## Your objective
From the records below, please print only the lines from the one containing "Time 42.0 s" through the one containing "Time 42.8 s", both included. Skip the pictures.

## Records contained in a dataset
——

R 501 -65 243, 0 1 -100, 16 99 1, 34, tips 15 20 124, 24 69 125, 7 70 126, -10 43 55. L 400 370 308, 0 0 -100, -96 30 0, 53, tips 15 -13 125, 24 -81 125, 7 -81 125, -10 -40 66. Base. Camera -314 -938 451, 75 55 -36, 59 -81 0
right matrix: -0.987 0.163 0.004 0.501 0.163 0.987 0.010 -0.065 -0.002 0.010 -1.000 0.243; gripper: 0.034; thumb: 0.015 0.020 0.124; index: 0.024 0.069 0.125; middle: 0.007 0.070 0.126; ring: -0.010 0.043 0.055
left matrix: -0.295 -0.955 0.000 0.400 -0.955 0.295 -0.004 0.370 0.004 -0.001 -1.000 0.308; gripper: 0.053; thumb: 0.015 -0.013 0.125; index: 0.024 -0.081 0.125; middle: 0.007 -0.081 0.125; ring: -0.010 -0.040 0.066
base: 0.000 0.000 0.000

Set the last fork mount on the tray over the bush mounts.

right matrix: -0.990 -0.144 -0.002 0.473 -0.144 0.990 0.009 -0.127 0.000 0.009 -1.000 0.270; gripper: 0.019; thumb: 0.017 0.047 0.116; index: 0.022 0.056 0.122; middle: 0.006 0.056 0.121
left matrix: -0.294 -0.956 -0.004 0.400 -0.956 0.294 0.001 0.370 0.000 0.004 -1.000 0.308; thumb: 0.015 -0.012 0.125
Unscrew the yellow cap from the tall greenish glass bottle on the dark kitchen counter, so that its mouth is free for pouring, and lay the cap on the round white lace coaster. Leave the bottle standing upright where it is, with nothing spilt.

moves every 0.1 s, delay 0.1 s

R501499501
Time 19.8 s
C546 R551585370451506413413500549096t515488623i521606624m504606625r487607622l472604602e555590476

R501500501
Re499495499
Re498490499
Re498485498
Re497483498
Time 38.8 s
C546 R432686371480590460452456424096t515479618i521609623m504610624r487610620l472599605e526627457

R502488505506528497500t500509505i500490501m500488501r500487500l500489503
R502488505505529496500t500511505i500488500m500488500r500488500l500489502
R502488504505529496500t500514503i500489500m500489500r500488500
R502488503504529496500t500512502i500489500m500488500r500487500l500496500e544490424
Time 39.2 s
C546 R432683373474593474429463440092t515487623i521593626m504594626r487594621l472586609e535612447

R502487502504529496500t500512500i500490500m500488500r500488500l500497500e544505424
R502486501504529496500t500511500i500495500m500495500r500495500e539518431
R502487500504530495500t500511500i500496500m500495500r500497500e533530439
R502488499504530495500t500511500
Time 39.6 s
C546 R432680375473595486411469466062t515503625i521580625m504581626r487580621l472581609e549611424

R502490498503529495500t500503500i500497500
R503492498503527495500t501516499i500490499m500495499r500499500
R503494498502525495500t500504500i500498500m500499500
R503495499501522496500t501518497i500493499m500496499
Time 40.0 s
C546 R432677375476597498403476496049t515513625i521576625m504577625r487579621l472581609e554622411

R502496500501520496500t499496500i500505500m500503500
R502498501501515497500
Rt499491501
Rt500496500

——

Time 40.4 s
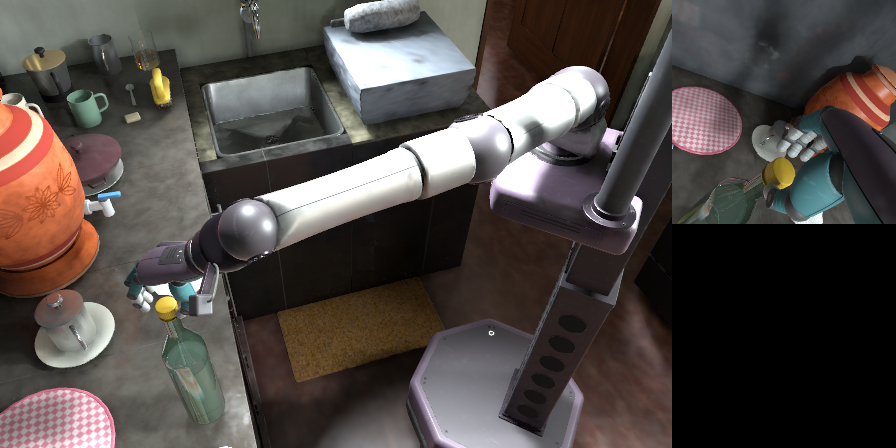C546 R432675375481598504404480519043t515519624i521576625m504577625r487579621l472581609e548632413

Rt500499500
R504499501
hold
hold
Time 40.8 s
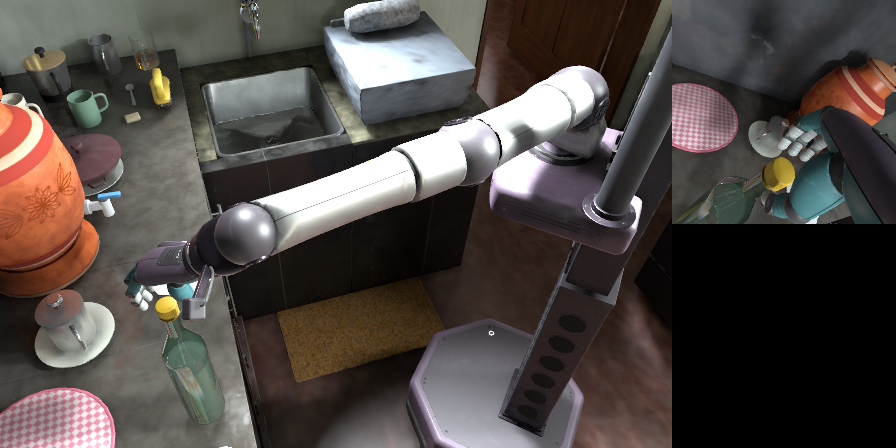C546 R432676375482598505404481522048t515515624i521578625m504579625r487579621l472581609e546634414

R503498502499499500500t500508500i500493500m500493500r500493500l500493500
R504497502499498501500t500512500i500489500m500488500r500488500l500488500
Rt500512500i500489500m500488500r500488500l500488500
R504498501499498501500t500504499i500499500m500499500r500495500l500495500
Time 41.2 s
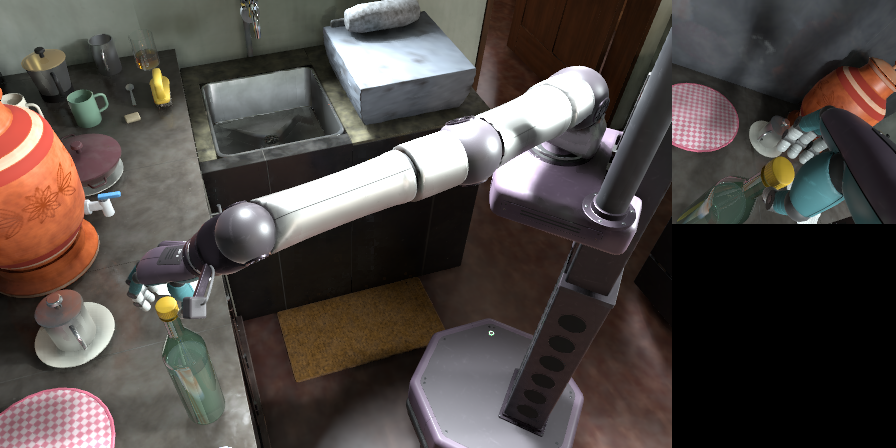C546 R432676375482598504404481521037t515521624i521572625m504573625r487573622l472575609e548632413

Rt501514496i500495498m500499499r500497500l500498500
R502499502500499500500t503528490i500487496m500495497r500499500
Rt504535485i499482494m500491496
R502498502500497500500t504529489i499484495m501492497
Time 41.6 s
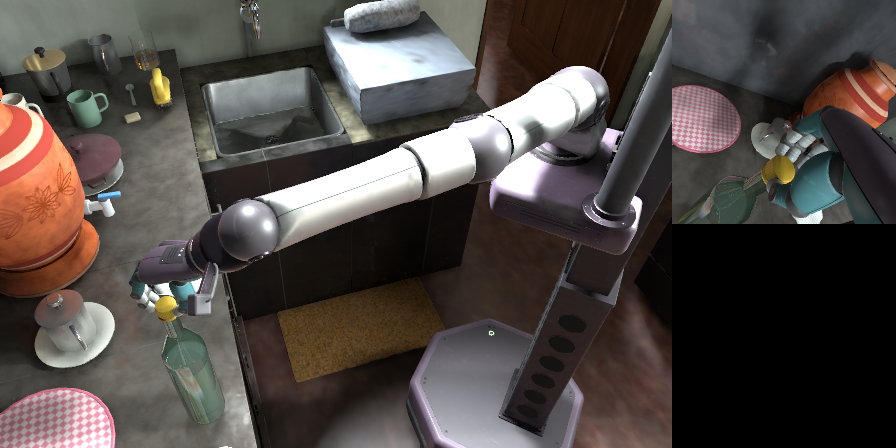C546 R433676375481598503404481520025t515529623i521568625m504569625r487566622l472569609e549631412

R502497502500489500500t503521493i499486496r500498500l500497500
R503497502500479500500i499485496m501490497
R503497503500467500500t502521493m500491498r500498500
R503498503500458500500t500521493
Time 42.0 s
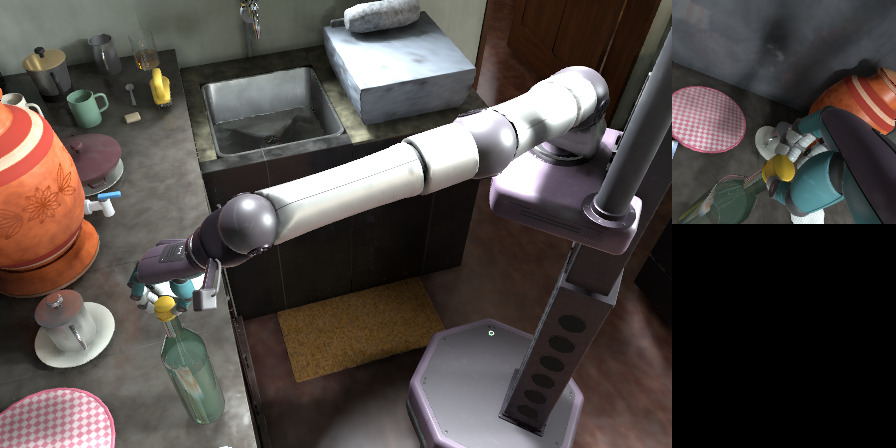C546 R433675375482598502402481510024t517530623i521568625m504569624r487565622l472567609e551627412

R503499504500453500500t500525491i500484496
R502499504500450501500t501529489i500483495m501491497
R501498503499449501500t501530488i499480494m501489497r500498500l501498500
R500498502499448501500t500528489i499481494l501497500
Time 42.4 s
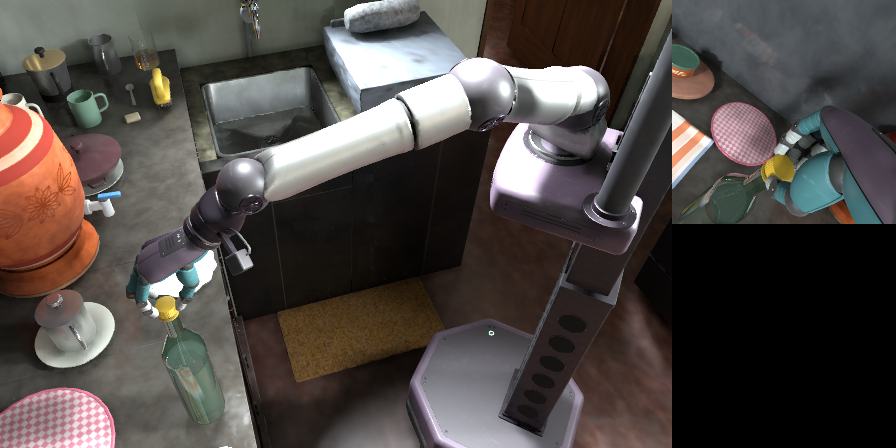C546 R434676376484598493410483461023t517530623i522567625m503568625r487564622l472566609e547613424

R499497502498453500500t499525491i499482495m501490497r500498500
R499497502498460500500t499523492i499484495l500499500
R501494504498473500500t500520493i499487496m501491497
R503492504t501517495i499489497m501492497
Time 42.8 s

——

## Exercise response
Time 42.0 s
C546 R433675375482598502402481510024t517530623i521568625m504569624r487565622l472567609e551627412

R503499504500453500500t500525491i500484496
R502499504500450501500t501529489i500483495m501491497
R501498503499449501500t501530488i499480494m501489497r500498500l501498500
R500498502499448501500t500528489i499481494l501497500
Time 42.4 s
C546 R434676376484598493410483461023t517530623i522567625m503568625r487564622l472566609e547613424

R499497502498453500500t499525491i499482495m501490497r500498500
R499497502498460500500t499523492i499484495l500499500
R501494504498473500500t500520493i499487496m501491497
R503492504t501517495i499489497m501492497
Time 42.8 s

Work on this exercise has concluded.